TIO

Tio

my personal place

Life updates. Is going to be difficult.

Life updates. Is going to be difficult.

Almost 2 days ago I am told by my “girlfriend” that she cheated on me and also wants to split apart. It was the same day she got back from a 2 months trip to a place she really wanted to visit and explore. I supported her through her journey fully. I wanted for her to be happy. It is true that for the past year or two our relationship wasn’t the best since I wanted something from life and she something else. I would like to go travel with the motorhome, see nice places, but more importantly make projects like TROM, learn about the world, create content, etc.. I would like to get involved with such things. She wanted to feel free, take her backpack, go explore the world by herself. We are both quite extreme creatures, obsessed a bit with our preferred lifestyle.

A year ago we were sitting in bed and I asked what would be your ideal life? I said mine would be for the two of us to be a team, work on interesting projects like TROM that would open the door to meet new people, to do something important in this world. Let’s make videos, write, go meet other organizations, do talks, get the active in activism. And at the same time travel with the motorhome, see cool places, have fun. She said her ideal life would be to feel freedom like she used to. Take her backpack and go go go. Not knowing where to. Just feel free. See amazing nature places, meet new people. I asked if she sees me in her ideal life, and she said an honest “no”. I said why are we together then…but things moved on…somehow…

From that moment on I knew this will not end up well for our relationship. Mind you I said since then a few times if she feels like we should take a break let’s do it and that’s it. Let’s make sure we split apart in a sane way. But nothing followed that.

But is not like we were fighting now or there were any signs the breakup will happen, at least not so sudden. We’ve been in touch over the past two months while she was in this nice place enjoying her preferred lifestyle. She even said to me that it costs some 700 Euros to take the motorhome there with a ferry and maybe we will do it one time. Was excited to see her. Picked her up from the train station and I felt like she was cold to me, despite the dying Spanish heat that day.

For the entire day we talked a bit about her adventures, she was happy to story some of that, we ate, she slept, we met with some of her friends and they had a fun chat about these adventures.

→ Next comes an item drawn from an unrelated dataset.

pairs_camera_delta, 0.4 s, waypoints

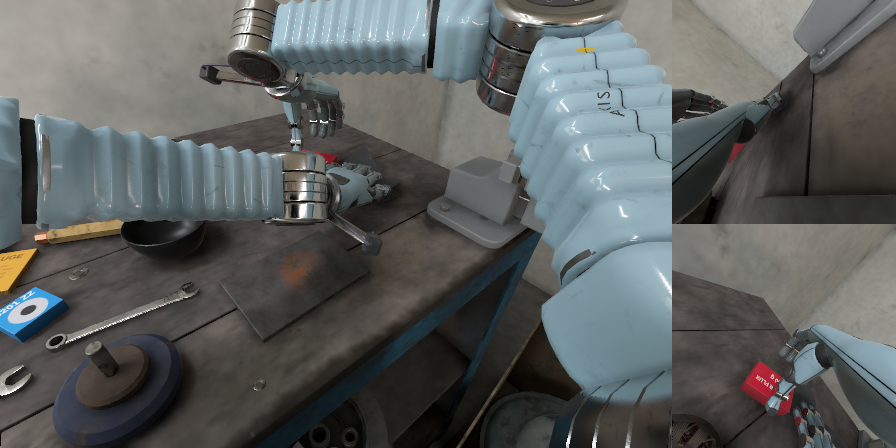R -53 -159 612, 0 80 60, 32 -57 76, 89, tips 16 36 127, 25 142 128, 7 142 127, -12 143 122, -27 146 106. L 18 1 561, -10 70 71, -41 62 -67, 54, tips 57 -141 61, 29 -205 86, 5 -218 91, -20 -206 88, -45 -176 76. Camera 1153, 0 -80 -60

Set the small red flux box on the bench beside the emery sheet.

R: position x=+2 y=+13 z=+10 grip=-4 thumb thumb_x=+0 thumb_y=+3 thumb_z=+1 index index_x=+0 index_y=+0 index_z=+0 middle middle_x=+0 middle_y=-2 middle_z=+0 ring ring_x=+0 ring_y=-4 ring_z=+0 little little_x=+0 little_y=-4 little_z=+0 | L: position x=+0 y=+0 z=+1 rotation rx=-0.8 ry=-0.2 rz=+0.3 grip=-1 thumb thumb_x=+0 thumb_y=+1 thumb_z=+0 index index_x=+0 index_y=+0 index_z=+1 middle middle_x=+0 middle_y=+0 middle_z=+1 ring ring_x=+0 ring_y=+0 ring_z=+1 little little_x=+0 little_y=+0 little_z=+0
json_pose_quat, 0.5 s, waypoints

We went for a walk, then back to the motorhome. I sit down and she tells me that she hooked up with a guy, and that she felt so amazing in this place, she felt again like she was free and was in awe. She is deeply sorry and she was crying all of this time. She said she does not care about this guy or being with someone, she just wants this lifestyle back.

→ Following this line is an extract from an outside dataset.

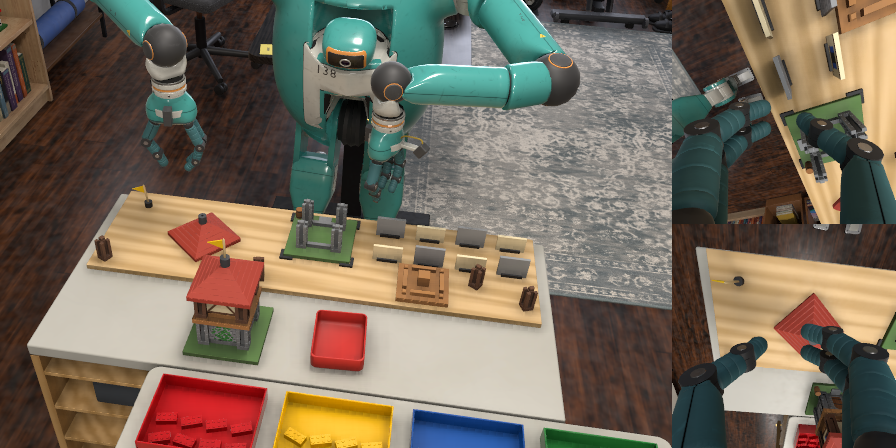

This is more or less a classical breakup story, and this bothers me a lot. I was very vocal with her about the fact that if we are to move apart let’s please do it in a way that we do not hurt each other. After all ending a 7 year long relationship is not that easy regardless, so let’s land that plane safely. I told her directly maybe let’s think of taking a break if you want that, you go do your thing, I do mine, and we see where it goes. But let’s call it that. And if is permanent, so be it. But we need time to adjust to a life without each other. At least I needed for sure.

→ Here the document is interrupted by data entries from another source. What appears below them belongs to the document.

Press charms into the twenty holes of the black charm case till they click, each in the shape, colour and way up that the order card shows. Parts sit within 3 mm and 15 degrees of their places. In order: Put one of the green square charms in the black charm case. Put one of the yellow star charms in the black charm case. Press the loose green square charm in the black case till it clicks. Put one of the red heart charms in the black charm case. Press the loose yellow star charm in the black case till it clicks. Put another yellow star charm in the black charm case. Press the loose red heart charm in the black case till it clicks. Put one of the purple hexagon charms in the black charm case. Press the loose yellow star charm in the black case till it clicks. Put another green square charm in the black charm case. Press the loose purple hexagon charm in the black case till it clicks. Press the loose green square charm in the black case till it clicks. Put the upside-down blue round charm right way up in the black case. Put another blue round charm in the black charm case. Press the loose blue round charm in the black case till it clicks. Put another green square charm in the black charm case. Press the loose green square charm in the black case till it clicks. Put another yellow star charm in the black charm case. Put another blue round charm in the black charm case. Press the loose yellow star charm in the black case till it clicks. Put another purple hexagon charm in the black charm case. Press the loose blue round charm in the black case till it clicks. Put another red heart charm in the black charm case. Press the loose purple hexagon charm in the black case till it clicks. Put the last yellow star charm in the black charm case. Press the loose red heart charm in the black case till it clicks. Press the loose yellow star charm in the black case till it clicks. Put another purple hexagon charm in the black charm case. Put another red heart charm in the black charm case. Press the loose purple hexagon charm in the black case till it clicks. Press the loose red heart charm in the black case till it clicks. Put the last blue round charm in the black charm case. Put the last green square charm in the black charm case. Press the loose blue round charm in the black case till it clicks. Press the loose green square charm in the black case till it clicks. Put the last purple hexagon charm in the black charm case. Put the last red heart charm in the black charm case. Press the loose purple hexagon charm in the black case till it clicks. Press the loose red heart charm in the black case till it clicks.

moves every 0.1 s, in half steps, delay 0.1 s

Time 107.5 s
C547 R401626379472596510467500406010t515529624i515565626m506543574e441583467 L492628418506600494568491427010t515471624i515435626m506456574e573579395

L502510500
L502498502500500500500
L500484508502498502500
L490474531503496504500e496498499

You see I was never in such a relationship before. I was a loner, making TROM and the like, because my brain cannot simply adjust to this stupid society. I cannot ignore the problems I see, the amazing scientific realities I am aware of. I cannot have a normal job, go chitchat with the work mates, watch a movie later on, rinse and repeat. So I was basically all alone except for my close family and some people I kept in touch with online.

In 2019 I organized a “TROM Meetup” to meet with the closest people to the project for the first time. It was really fun and encouraging, but I also had some weird medical issues that turned out to be just a kidney stone being trapped somewhere down the pipes. So it was a mix of feelings. But one big thing happened that time. This girl who was very involved with TVP and some with TROM, basically conquered me mentally and physically. We ended up together and my feelings were a bit mixed due to my health issues and the fact that this was so new to me.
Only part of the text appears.